Arkham City is first full-res Xbox 360 3D release.

A while back, Eurogamer ran a report revealing that full-resolution stereoscopic 3D using the HDMI 1.4 standard was coming to the Xbox 360. Five months on, Batman: Arkham City is the first shipping game to utilise it.

Previously there has been some confusion as to whether the Xbox 360 hardware is physically capable of carrying the HDMI 1.4 stereoscopic 3D signal. There was some concern that the older HDMI 1.2 standard supported by the Xbox 360 couldn't be extended in the same way that the HDMI 1.3 controller in the PlayStation 3 was repurposed to support the new standard.

However, the release of Batman: Arkham City confirms that from a hardware perspective, any Xbox 360 with an HDMI port can offer the same level of support as the PlayStation 3. Our analysis of the game confirms that the two consoles are both outputting the same 1280x1470 60Hz signal. This comprises of two native 720p images, with 30 lines of blanking information between them.

Here's how Xbox 360 and PlayStation 3 output Batman: Arkham City to 3DTVs. A 1280x1470 framebuffer is utilised, with 720p per eye top and bottom and 30 lines of blanking information between them. This is the first game we've seen to utilise the HDMI 1.4 spec on the Xbox 360.

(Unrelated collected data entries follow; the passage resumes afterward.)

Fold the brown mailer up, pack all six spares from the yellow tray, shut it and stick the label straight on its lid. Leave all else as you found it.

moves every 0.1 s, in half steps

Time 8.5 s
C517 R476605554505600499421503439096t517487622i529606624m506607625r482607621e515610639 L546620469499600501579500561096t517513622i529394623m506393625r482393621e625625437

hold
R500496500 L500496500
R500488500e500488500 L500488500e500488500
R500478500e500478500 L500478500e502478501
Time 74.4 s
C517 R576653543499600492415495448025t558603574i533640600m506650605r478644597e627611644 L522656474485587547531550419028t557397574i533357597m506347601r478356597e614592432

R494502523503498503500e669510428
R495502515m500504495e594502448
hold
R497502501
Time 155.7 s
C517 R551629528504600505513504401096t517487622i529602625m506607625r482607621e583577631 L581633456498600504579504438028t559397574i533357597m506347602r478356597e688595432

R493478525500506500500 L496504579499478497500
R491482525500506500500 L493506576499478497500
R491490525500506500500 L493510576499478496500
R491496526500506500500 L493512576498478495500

So how is HDMI 1.4 output possible on older consoles? It turns out that the new standard is rather conservative. A 1280x1470 framebuffer actually requires less bandwidth than native 1080p - and both Xbox 360 and PlayStation 3 have supported that for ages. Even 3D Blu-Ray movies only run at with the equivalent bandwidth of 1080p at 48 frames per second - well below the 1920x1200/60Hz max of the interface. So HDMI 1.4 support on an HDMI 1.2 console boils down to making the hardware output a custom resolution and nothing more.

In terms of Arkham City itself, the game uses the same TriOviz technology as Gears of War 3 - though the Epic title was restricted to the half-res side-by-side functionality we've seen on other 360 stereo 3D games. Curiously though, while both games seem to be operating at native 720p on both platforms - as we would expect - the Xbox 360 version seems to have a one pixel wide blur across the whole image.

Another 3D comparison shot of Batman: Arkham City on the Xbox 360 (left) and PlayStation 3. Despite the HDMI 1.4 display format being the same, the Xbox 360 gets a very strange blur added.

While TriOviz still uses the reprojection technology to extrapolate two images from one main render, the algorithm has advanced significantly since its debut in the GOTY edition of Batman: Arkham Asylum, and has far fewer reprojection artifacts than what we saw in the Enslaved Pigsy's Perfect Ten DLC, which featured an earlier version of the TriOviz tech for 3DTVs. We'll be talking to the creators of TriOviz in more depth shortly, and discussing the 3D effect in our upcoming Batman: Arkham City Face-Off.